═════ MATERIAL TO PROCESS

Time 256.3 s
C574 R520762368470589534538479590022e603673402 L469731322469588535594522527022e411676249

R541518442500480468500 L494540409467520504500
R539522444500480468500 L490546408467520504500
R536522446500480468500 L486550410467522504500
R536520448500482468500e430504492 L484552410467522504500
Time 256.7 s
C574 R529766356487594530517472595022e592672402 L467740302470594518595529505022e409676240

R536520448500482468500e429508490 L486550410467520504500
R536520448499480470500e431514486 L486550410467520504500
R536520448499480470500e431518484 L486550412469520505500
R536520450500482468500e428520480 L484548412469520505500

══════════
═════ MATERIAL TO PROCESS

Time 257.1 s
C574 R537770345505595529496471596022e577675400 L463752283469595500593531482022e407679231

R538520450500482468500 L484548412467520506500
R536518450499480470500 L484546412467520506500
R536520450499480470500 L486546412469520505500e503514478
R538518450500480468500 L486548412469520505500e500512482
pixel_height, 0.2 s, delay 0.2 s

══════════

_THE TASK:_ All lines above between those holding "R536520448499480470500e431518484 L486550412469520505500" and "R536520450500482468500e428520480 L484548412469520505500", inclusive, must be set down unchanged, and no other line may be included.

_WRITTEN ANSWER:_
R536520448499480470500e431518484 L486550412469520505500
R536520450500482468500e428520480 L484548412469520505500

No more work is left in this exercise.